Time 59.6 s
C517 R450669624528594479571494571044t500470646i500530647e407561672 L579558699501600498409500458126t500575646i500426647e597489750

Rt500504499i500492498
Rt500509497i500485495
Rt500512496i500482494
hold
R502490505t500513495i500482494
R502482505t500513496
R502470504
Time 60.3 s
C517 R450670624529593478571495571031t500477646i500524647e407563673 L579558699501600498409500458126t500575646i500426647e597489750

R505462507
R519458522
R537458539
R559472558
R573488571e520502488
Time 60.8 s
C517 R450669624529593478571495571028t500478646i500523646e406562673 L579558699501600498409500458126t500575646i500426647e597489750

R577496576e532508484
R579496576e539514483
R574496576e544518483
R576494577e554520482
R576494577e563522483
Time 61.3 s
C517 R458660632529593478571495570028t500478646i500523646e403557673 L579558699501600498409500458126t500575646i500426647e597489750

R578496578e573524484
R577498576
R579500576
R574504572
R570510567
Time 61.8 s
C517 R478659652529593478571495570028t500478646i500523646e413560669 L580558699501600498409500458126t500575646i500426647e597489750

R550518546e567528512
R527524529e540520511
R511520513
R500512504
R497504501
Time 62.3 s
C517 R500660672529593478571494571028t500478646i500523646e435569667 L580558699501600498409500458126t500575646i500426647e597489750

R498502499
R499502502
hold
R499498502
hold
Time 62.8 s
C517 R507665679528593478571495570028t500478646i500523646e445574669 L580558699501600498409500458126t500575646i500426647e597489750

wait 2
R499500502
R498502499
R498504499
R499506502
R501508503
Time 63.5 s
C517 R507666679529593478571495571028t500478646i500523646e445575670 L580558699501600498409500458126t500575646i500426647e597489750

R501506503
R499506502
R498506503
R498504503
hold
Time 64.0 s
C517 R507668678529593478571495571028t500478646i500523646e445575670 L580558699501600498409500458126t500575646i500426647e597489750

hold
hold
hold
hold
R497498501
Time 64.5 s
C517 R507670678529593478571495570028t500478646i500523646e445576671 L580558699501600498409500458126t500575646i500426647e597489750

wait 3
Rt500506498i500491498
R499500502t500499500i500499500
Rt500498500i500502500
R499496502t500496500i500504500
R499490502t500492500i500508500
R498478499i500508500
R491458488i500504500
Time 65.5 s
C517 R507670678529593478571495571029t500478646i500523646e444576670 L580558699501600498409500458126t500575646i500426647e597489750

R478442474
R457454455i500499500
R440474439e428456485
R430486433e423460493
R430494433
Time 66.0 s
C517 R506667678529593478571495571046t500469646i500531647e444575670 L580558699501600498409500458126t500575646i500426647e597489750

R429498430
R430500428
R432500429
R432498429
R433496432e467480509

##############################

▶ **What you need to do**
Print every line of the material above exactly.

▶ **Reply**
Time 59.6 s
C517 R450669624528594479571494571044t500470646i500530647e407561672 L579558699501600498409500458126t500575646i500426647e597489750

Rt500504499i500492498
Rt500509497i500485495
Rt500512496i500482494
hold
R502490505t500513495i500482494
R502482505t500513496
R502470504
Time 60.3 s
C517 R450670624529593478571495571031t500477646i500524647e407563673 L579558699501600498409500458126t500575646i500426647e597489750

R505462507
R519458522
R537458539
R559472558
R573488571e520502488
Time 60.8 s
C517 R450669624529593478571495571028t500478646i500523646e406562673 L579558699501600498409500458126t500575646i500426647e597489750

R577496576e532508484
R579496576e539514483
R574496576e544518483
R576494577e554520482
R576494577e563522483
Time 61.3 s
C517 R458660632529593478571495570028t500478646i500523646e403557673 L579558699501600498409500458126t500575646i500426647e597489750

R578496578e573524484
R577498576
R579500576
R574504572
R570510567
Time 61.8 s
C517 R478659652529593478571495570028t500478646i500523646e413560669 L580558699501600498409500458126t500575646i500426647e597489750

R550518546e567528512
R527524529e540520511
R511520513
R500512504
R497504501
Time 62.3 s
C517 R500660672529593478571494571028t500478646i500523646e435569667 L580558699501600498409500458126t500575646i500426647e597489750

R498502499
R499502502
hold
R499498502
hold
Time 62.8 s
C517 R507665679528593478571495570028t500478646i500523646e445574669 L580558699501600498409500458126t500575646i500426647e597489750

wait 2
R499500502
R498502499
R498504499
R499506502
R501508503
Time 63.5 s
C517 R507666679529593478571495571028t500478646i500523646e445575670 L580558699501600498409500458126t500575646i500426647e597489750

R501506503
R499506502
R498506503
R498504503
hold
Time 64.0 s
C517 R507668678529593478571495571028t500478646i500523646e445575670 L580558699501600498409500458126t500575646i500426647e597489750

hold
hold
hold
hold
R497498501
Time 64.5 s
C517 R507670678529593478571495570028t500478646i500523646e445576671 L580558699501600498409500458126t500575646i500426647e597489750

wait 3
Rt500506498i500491498
R499500502t500499500i500499500
Rt500498500i500502500
R499496502t500496500i500504500
R499490502t500492500i500508500
R498478499i500508500
R491458488i500504500
Time 65.5 s
C517 R507670678529593478571495571029t500478646i500523646e444576670 L580558699501600498409500458126t500575646i500426647e597489750

R478442474
R457454455i500499500
R440474439e428456485
R430486433e423460493
R430494433
Time 66.0 s
C517 R506667678529593478571495571046t500469646i500531647e444575670 L580558699501600498409500458126t500575646i500426647e597489750

R429498430
R430500428
R432500429
R432498429
R433496432e467480509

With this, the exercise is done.